= Erythrocyte rosetting =

Phenomenon in microscopy of red blood cells

Erythrocyte rosetting or E-rosetting is a phenomenon seen through a microscope where red blood cells (erythrocytes) are arranged around a central cell to form a cluster that looks like a flower. The red blood cells surrounding the cell form the petal, while the central cell forms the stigma of the flower shape. This formation occurs due to an immunological reaction between an epitope on the central cell's surface and a receptor or antibody on a red cell. The presence of E-rosetting can be used as a test for T cells although more modern tests such as immunohistochemistry are available. Rosetting is caused by parasites in the genus Plasmodium and is a cause of some malaria-associated symptoms.
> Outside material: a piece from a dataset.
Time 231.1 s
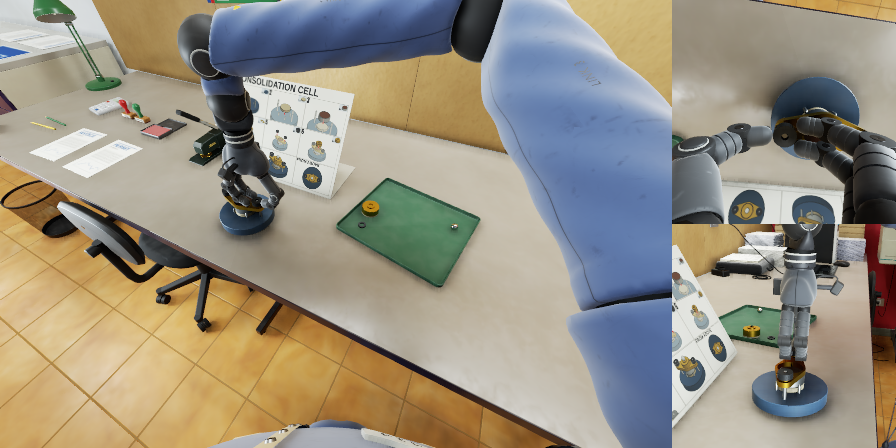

== Rosetting techniques ==
Three types of rosette techniques have been developed and used experimentally.

===Rosette test for Rh factor===
The Rosette test is performed on postpartum maternal blood to estimate the volume of fetal-maternal hemorrhage in case of an Rh negative mother and an Rh positive child. This estimate, in turn, also estimates the required amount of Rho(D) immune globulin to administer. In this test, a sample of maternal blood is incubated with Rho(D) immune globulin, which will bind to any fetal Rh positive red blood cells, if present. Upon addition of enzyme-treated cDE indicator cells, the presence of Rh positive fetal blood causes rosetting, which can be seen by light microscopy. The test is recommended for Rh negative mothers within 72 hours of giving birth to an Rh-positive infant. In a positive test, it is recommended that a Kleihauer–Betke test should be performed to confirm and quantify any positive rosette tests.

=== E-rosetting ===
E-rosetting is used in the identification of T cells where a T cells CD2 surface protein is bound to a sugar based LFA-3 homologue on the surface of a sheep red blood cell. Because the LFA-3 homologue is only present on the surface of sheep red blood cells other species red blood cells can not be used in this type of rosetting.

=== EA-rosetting ===
Erythrocyte antibody rosetting (EA-rosetting), occurs when an antibody molecule that is specific for an epitope on another cell is embedded in the membrane of a red blood cell and then reacted against a cell carrying the epitope that the antibody is specific for.

=== EAC-rosetting ===
Erythrocyte antibody complement rosetting (EAC-rosetting), occurs when antibody in the presence of complement is bound to the surface of a red blood cell. The complement binds to the tail region (Fc region) of the antibody. Finally T-cells with a complement receptor are added and the T-cells bind to the complement on the antibody completing the rosette.